- Yeni bir çalışma; zihninizin karşı koyamayacağı şeyin dijital teknolojiye yerleştirilmiş, “kolayca erişilebilen yenilik ve aksiyon olanakları” olduğunu öne sürüyor.
- Filozof Jelle Bruineberg, bilişsel süreçlerimiz ile modern dijital teknolojiler arasındaki derin uyumsuzluğu vurguluyor ve yeniliğin sürekli cazibesini sınırlamak için dijital ortamlarımıza önemli kısıtlamalar getirmeyi öneriyor.
Kopenhag Üniversitesinden filozof Jelle Bruineberg, Neuroscience of Consciousness dergisinde yayımlanan yakın tarihli bir makalesinde, giderek artan dijital dikkat dağıtıcı unsurlara ilişkin geleneksel açıklamalara meydan okuyor.
Dikkat sıkıntılarımızı yalnızca aşırı bilgi yüklemesine ve Google, Facebook ve Apple gibi teknoloji devlerinin dikkat çekme stratejilerine bağlamak yerine Bruineberg, temel nedenin kendi zihnimizin yeniliğe duyduğu tercihle dijital teknolojinin bunu kolayca sunma yeteneği arasında yattığını iddia ediyor.

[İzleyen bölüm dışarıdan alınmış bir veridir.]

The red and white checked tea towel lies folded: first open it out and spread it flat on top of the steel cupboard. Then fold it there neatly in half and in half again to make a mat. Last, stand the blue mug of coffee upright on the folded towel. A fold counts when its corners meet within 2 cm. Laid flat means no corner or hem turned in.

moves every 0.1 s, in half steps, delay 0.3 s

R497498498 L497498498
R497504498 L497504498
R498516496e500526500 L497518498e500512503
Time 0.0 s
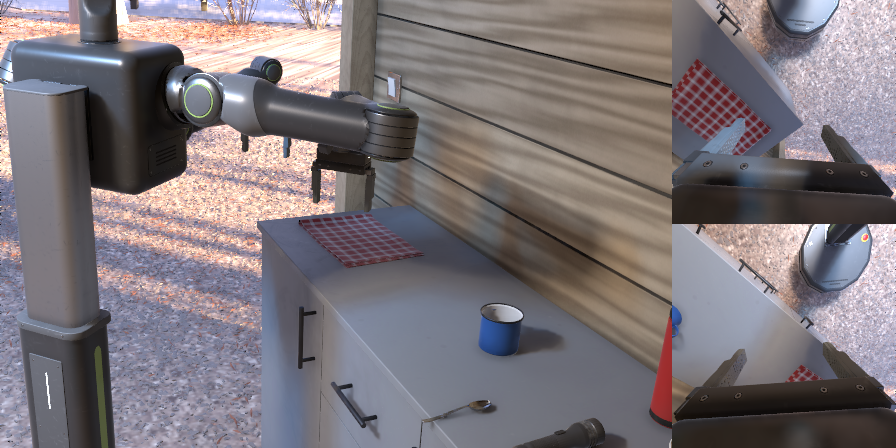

Bruineberg, sürekli olarak akıllı telefonlarımızı kontrol etme isteğimizin bilgi yüklenmesi değil; temel bir insan arzusu olan yeniliğe dayandığını savunuyor. Bilişsel sinir bilimi, yeni bilgiye duyulan bu arzunun zihinlerimizin işleyişinin doğasında olduğunu doğruluyor.
Dijital teknoloji, sürekli değişen içeriğe zahmetsiz erişim sunarak bu ihtiyacı gideriyor ve alışkanlık hâline gelen kontrol davranışlarını geliştirmemizi kolaylaştırıyor.
Bruineberg’e göre sorunun özü, bilişsel süreçlerimiz ile modern dijital teknolojilerin yapısı arasındaki derin uyumsuzluk. Bu teknolojiler; zihinlerimizin başa çıkma kapasitesinin ötesinde olan sorunsuz etkileşim, sınırsız yenilik ve kolay ödüller sunuyor. Bu sorunu çözmek için Bruineberg, sürekli yeniliğin cazibesini sınırlamak amacıyla dijital ortamlarımıza e-postaları günde yalnızca iki kez kontrol etmek gibi önemli kısıtlamalar getirmemiz gerektiğini öne sürüyor.
Gelecekte, mevcut dijital ortamlarımızın karmaşıklığına ve kısıtlama eksikliğine dehşetle bakabileceğimizi öngörülüyor.